Frampton and Quigg both weighed in at the arena in front of 3,000 fans on the Friday. Frampton had support from the traveling Irish fans, who made their presence known. Quigg weighed 121.6 pounds and Frampton weighed 121.7 pounds. There was a tense stare down during the face-off with neither fighter breaking eye-contact which last around the minute mark. It was eventually by Frampton who blew Quigg a kiss, then turned to face the crowd. Joe Gallagher and Shane McGuigan, the trainers of Quigg and Frampton, respectively, also had a stare down and small tussle at the weigh in. Later that day, it came to light that Frampton made a request for the Sky Sports broadcast team to not include an individual. No names were mentioned, however Frampton made it known in the past, person in question had been critical of them. The bookmakers had Frampton as a slight favourite going into the fight. There was still tension heading into fight night due to both boxers wanting the bigger dressing room. Quigg believed he should have the bigger room due to being the home fighter and Frampton fought his case due to being the bigger draw in the fight. There was reports to suggest Frampton could pull out of the fight. Quigg claimed it wasn't an issue for him and that he'd get dressed at his house in Bury if it meant the fight would still take place. Eddie Hearn also claimed that they had to agree to multiple demands from team Frampton in order to get the fight over the line from having Frampton's name on the left side of the poster, to having American judges and entering the ring second. Frampton would liked to decided by flipping a coin or doing 'rock, paper, scissors'.

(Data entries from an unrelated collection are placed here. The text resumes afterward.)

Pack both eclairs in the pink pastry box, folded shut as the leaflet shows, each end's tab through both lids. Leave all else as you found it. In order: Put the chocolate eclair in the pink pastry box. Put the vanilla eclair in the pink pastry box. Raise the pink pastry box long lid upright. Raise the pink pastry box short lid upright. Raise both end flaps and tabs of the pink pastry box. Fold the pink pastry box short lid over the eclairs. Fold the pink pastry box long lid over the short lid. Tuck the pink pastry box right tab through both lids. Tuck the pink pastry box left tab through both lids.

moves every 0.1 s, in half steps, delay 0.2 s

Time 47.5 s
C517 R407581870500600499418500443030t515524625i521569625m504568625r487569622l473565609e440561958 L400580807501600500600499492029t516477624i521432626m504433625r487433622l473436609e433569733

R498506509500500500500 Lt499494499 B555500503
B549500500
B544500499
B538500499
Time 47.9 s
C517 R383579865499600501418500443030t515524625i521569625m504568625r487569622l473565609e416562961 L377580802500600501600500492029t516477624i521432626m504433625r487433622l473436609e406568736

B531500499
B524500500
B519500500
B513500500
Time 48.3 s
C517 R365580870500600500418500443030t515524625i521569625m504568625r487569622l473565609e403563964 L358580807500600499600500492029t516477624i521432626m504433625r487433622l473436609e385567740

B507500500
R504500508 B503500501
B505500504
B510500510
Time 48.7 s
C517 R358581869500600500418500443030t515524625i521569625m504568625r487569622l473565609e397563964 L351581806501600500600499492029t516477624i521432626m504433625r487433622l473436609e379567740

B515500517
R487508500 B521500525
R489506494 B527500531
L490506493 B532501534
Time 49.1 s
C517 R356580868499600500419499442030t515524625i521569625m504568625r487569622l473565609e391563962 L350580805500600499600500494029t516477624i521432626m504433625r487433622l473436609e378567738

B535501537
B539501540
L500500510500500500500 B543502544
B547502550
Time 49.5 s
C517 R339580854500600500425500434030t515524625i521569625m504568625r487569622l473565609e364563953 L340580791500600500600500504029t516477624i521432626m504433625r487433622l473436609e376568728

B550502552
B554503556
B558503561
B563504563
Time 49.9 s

In a close fight, in front of a 20,000 sell-out crowd, Quigg suffered his first professional loss, via split decision. Frampton was in full control of the first half of the fight, during which Quigg simply could not find his range. Quigg finally came alive in the last half as the contest turned into a desperate tussle, but Frampton gave as good as he got. Levi Martinez scored it 115–113 for Quigg, while Carlos Sucre and Dave Parris scored it 116–112 in Frampton's favour. This was Quigg's first defeat in 34 professional fights, stretching back to 2007. Although there was no rematch clause in the contract, there was a verbal agreement that they would do it all again in Belfast if the first fight warranted it. The fight was criticised for the lack of action. The CompuBox also supported this, showing that Frampton landed 83 of his 592 punches thrown (14%) and Quigg landed 85 of his 322 thrown (26.4%). It showed that no power punches were landed by either in the opening 3 rounds. According to Hearn, the PPV did 220,000 buys at box office.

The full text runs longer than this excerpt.